The final draft revision of part 18 of the ISO 10993 series, now titled “Chemical Characterization of Medical Device Materials within a Risk Management Process,” is available for purchase from several websites. This new title signals significant changes from the previous version, reflecting a more integrated approach to chemical characterization within the broader context of risk management for medical devices.
This webinar will highlight the main changes introduced in the revised ISO 10993-18, emphasizing the incorporation of an Analytical Evaluation Threshold (AET). The AET is a crucial concept that aids in the accurate identification and quantification of compounds, which is essential for subsequent toxicological assessments. Understanding how to determine and apply the AET is vital for ensuring the safety and compliance of medical devices.
One of the critical aspects covered in the webinar is when to perform an Extractables study, how to design it, and how it differs from a Leachables study.

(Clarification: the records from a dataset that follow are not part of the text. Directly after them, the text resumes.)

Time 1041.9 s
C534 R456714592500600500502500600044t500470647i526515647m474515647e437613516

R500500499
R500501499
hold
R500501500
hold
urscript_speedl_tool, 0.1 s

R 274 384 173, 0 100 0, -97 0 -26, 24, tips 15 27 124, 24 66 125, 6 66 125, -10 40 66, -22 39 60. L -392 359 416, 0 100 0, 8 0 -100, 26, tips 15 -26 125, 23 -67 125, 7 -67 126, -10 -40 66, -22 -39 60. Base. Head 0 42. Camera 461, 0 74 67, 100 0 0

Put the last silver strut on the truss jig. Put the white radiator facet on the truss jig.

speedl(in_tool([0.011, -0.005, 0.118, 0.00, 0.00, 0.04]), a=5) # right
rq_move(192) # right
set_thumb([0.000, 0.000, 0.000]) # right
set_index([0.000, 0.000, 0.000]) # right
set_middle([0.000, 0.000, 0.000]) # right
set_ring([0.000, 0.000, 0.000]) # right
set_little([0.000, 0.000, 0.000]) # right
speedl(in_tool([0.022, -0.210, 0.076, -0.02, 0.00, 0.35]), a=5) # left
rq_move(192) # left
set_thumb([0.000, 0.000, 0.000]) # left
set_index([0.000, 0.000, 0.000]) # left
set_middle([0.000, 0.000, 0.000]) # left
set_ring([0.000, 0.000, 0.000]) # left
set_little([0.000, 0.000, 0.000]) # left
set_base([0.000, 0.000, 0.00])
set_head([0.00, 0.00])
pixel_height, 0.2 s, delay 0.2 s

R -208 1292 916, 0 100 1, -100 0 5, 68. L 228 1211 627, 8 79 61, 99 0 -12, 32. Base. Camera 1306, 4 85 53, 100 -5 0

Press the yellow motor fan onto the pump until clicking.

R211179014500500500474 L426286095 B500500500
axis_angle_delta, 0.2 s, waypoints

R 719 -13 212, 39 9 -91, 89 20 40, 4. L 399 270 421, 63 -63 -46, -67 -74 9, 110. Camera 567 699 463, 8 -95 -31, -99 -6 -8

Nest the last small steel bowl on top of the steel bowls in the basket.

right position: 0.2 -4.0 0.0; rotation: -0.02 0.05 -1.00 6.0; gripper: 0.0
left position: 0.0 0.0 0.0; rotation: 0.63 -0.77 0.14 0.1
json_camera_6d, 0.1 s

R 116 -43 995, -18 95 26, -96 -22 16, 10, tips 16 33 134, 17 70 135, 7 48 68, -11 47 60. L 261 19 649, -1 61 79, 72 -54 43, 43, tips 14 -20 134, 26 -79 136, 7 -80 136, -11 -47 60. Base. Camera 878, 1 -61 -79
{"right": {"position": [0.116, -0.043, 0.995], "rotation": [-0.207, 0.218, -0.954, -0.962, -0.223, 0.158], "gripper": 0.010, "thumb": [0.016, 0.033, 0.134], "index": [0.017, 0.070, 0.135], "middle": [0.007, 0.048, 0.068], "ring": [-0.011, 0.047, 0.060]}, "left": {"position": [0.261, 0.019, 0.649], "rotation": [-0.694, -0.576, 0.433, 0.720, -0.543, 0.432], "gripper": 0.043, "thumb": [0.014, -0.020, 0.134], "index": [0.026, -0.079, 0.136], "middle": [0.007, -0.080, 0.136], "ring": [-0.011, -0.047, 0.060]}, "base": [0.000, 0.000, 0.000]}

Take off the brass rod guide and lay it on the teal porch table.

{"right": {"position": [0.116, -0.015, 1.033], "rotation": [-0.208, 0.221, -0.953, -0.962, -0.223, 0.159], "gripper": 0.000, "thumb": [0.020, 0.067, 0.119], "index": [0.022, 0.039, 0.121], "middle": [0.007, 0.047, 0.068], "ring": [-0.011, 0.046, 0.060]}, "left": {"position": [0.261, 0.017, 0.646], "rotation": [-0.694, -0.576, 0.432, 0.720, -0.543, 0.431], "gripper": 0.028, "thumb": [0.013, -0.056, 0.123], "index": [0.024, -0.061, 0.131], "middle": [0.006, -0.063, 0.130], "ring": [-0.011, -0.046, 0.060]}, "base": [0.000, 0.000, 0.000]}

Extractables studies are essential for identifying potential leachable compounds under exaggerated conditions, while Leachables studies focus on compounds that actually migrate into the product under normal conditions. Distinguishing between these two types of studies and knowing when to implement each is crucial for effective risk management.
By the end of the webinar, participants will have a comprehensive understanding of several key points. They will learn when and how to set up Extractables and Leachables studies as part of an overall risk management strategy. The webinar will also clarify the differences between screening and targeted analytical techniques, which are fundamental for accurate chemical characterization.
Participants will gain insights into why and how to calculate an Analytical Evaluation Threshold, a critical step for determining the relevance of detected compounds. Additionally, the importance of reliable compound identification and quantification will be emphasized, highlighting the need for precise analytical methods and thorough documentation.
This webinar aims to equip attendees with the knowledge necessary to navigate the changes in the revised ISO 10993-18. By understanding these new requirements and methodologies, participants will be better prepared to ensure the safety and regulatory compliance of their medical devices through effective chemical characterization and risk management practices.